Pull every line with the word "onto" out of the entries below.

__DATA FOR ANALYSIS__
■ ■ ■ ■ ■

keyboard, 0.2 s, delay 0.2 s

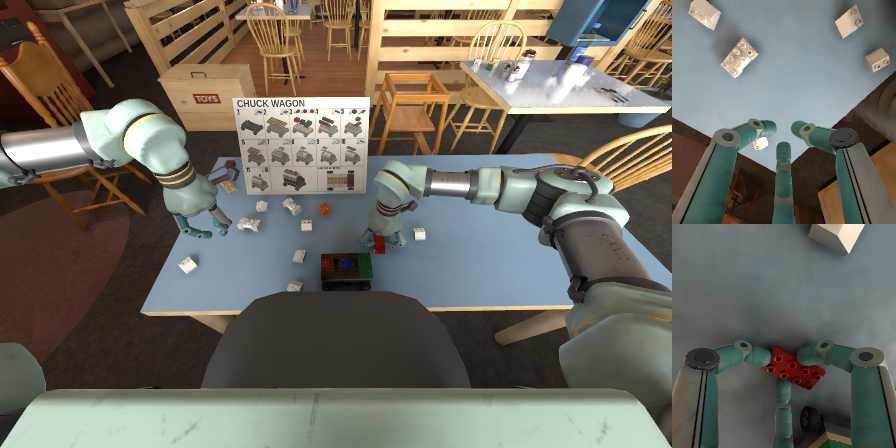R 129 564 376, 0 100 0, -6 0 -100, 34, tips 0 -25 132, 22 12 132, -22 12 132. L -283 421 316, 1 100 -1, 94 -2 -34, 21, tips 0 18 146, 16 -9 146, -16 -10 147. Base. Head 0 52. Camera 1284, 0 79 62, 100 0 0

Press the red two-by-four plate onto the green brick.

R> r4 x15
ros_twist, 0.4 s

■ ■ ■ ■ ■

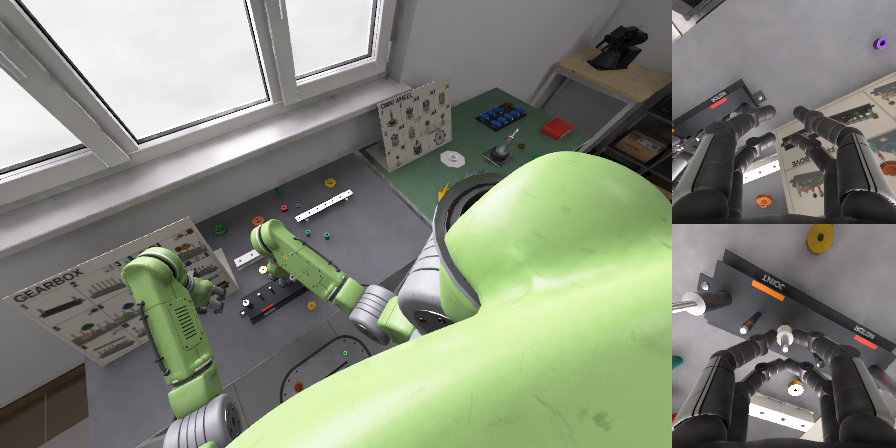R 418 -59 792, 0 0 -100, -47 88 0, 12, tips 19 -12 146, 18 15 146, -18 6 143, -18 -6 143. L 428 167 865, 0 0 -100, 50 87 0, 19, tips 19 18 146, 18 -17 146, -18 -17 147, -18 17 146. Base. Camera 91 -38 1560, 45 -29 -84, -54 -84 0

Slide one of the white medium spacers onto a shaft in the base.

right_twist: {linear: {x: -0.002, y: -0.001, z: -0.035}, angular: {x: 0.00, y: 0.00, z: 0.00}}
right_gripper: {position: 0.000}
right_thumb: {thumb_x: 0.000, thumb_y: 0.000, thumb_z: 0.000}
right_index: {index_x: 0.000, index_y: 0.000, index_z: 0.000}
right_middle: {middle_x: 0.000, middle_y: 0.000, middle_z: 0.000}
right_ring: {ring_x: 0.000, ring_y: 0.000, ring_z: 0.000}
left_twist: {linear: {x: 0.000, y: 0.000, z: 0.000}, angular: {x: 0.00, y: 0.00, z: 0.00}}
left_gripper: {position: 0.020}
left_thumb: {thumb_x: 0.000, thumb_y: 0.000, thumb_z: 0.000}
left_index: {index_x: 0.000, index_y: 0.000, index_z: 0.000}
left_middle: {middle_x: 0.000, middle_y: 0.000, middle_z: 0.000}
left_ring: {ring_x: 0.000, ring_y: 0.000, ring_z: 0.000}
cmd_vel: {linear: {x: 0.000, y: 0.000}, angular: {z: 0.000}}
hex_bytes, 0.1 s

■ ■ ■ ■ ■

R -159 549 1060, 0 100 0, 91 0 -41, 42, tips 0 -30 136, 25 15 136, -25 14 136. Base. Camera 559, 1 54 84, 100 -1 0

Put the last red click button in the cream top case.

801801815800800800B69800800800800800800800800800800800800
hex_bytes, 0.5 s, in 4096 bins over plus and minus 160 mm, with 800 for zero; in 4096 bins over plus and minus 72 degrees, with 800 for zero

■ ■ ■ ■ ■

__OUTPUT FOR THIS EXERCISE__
Press the red two-by-four plate onto the green brick.
Slide one of the white medium spacers onto a shaft in the base.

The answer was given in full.